OUAGA S’EST SOUVENU HIER de sa nuit d’horreur, de ses morts, de ses blessés. La fière capitale sahélienne avait été épargnée jusqu’ à ce fatidique vendredi. Ce soir là, la kalach a crépité le feu et la mort. Elle a mis la capitale burkinabe au même dénominateur qu’à Paris et Bamako : débris de vitres, murs noircis, parquets souillé de sang, cris de douleur, d’angoisse et d’exaspération, corps inertes, survivants hébétés.
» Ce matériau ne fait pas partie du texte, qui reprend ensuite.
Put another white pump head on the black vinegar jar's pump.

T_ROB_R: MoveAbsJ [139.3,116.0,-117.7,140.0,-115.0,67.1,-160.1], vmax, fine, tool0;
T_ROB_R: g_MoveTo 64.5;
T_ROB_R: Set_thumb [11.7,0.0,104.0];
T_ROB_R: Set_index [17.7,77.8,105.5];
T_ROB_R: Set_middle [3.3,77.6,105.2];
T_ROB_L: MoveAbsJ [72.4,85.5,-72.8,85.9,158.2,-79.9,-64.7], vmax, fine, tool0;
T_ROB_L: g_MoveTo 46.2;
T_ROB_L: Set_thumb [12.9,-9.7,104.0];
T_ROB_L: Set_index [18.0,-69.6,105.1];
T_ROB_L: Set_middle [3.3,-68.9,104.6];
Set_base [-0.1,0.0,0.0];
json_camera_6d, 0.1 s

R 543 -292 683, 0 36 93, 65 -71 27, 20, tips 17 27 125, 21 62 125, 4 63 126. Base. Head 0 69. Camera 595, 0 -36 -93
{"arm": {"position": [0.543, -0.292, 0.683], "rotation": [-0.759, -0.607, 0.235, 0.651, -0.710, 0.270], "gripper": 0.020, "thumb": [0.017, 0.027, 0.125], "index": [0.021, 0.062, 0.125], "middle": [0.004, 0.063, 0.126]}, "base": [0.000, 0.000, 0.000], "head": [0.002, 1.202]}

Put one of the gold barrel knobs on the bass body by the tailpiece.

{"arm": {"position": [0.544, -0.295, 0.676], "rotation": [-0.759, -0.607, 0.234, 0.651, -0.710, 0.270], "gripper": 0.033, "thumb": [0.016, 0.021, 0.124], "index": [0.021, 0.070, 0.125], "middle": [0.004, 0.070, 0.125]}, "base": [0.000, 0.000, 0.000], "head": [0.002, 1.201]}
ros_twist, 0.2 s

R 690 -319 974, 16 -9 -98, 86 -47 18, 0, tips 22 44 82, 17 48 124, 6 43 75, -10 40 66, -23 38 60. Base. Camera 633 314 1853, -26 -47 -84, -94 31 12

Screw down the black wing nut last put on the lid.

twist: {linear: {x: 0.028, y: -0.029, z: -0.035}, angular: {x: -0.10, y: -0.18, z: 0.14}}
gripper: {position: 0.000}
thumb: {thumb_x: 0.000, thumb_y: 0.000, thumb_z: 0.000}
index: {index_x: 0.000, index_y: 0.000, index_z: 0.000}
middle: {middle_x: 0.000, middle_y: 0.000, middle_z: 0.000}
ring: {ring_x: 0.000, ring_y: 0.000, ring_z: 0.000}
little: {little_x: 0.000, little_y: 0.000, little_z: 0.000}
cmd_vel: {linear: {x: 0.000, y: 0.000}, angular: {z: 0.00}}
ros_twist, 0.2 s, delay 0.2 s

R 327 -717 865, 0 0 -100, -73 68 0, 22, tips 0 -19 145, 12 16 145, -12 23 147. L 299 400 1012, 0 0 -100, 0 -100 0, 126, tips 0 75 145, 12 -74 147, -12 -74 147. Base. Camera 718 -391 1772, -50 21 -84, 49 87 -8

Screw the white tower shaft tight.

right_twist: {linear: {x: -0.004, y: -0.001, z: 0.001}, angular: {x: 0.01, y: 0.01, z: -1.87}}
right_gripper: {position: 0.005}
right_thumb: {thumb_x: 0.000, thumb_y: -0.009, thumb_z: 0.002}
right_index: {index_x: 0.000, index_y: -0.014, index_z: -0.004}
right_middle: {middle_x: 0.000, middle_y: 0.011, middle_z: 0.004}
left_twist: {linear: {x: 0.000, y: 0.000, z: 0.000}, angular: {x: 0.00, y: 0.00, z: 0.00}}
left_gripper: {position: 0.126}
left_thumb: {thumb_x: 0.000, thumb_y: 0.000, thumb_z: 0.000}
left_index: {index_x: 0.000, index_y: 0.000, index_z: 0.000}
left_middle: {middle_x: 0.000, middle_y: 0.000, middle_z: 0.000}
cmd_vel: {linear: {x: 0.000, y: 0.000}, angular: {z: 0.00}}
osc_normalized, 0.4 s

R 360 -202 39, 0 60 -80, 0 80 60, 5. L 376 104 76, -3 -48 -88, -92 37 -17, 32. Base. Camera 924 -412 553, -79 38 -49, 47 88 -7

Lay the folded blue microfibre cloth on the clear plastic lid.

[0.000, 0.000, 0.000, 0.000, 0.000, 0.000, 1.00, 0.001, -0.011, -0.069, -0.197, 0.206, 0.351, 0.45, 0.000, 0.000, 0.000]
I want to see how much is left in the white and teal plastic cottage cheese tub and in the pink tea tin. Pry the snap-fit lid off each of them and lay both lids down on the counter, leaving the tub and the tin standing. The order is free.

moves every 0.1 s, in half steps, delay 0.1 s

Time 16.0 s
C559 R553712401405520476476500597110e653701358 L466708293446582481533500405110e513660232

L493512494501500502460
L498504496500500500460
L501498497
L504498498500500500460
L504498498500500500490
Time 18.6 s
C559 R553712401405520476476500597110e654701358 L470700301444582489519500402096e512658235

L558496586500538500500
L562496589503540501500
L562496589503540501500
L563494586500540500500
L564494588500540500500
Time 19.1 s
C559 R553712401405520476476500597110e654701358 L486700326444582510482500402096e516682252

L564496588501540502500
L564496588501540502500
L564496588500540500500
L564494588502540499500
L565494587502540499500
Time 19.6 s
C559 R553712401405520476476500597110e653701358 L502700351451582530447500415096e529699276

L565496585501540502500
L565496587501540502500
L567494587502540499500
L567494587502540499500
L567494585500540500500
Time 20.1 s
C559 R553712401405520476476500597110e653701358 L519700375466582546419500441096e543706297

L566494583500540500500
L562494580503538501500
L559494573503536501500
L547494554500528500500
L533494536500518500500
Et à Paris, Bamako, comme New York, Londres, Madrid hier et comme tous les jours que Dieu fait en Irak, en Syrie et au Yemen, la question sempiternelle et taraudante : où est la gloire de tuer ceux qui n’ont rien pour se défendre ? Les visages de Ouaga hier étaient ceux du recueillement, du deuil, de la tristesse et sans aucun doute de l’anxiété. Car pour avoir frappé une fois, les assaillants savent maintenant que le Burkina est vulnérable.
Alors que sous Compaoré ce pays n’avait jamais subi la moindre écorchure de la part de la nébuleuse jihadiste, en 2015 le fort Burkinabé avait subi trois incursions : un enlèvement, deux assauts qui ont causé la mort d’agents de sécurité. Toutes choses qui n’étaient qu’une répétition pour le soir de l’innommable carnage du 15 janvier dernier.
PAS DE PERIODE DE GRACE POUR KABORE donc. Le pays qui vient de le plébisciter est, lui aussi, dans le viseur des forces jihadistes. Celles-ci sont aujourd’hui loin d’avoir la puissance qui leur avait permis d’annexer les deux-tiers du territoire malien avant l’intervention française du 11 janvier 2013.
Mais le terrorisme conserve un pouvoir de nuisance qui s’exprime plus que souvent dans l’espace sahélien. Le président Burkinabé a promis d’être vigilant et s’est engagé à déclarer une lutte sans merci contre le terrorisme. La volonté politique et une gouvernance adéquate du secteur de la sécurité sont des atouts dans la victoire sur ce fléau.
Mais le savoir-faire est irremplaçable pour gagner la guerre qui vient d’être déclarée au Burkina. Si l’ex Rsp était vraiment outillé pour ce combat, il va donc falloir remobiliser ceux de ses éléments indiqués. Mais Ouaga craint aussi l’alliance objective entre Aqmi et le « Burkina fâché », en particulier les nostalgiques du régime Compaoré dont les éléments de l’ancien régiment aujourd’hui démantelé.
Dans une culture obsédée par la théorie du complot, le fait que certains de cet ancien régiment aient été inculpés dans l’affaire du dépôt d’armes secouant en ce moment la capitale burkinabé est hautement significatif.
Kaboré, en tout cas, est sur quatre fronts et c’est beaucoup : la menace jihadiste qui entrera par où elle peut frapper ; la diagonale Compaoré-Diendieré qui passe par Abidjan ; les huissiers d’une révolution qui veut ouvrir tous les placards, ses propres promesses électorales enfin dans un pays habité depuis peu par autant de Saint-Thomas.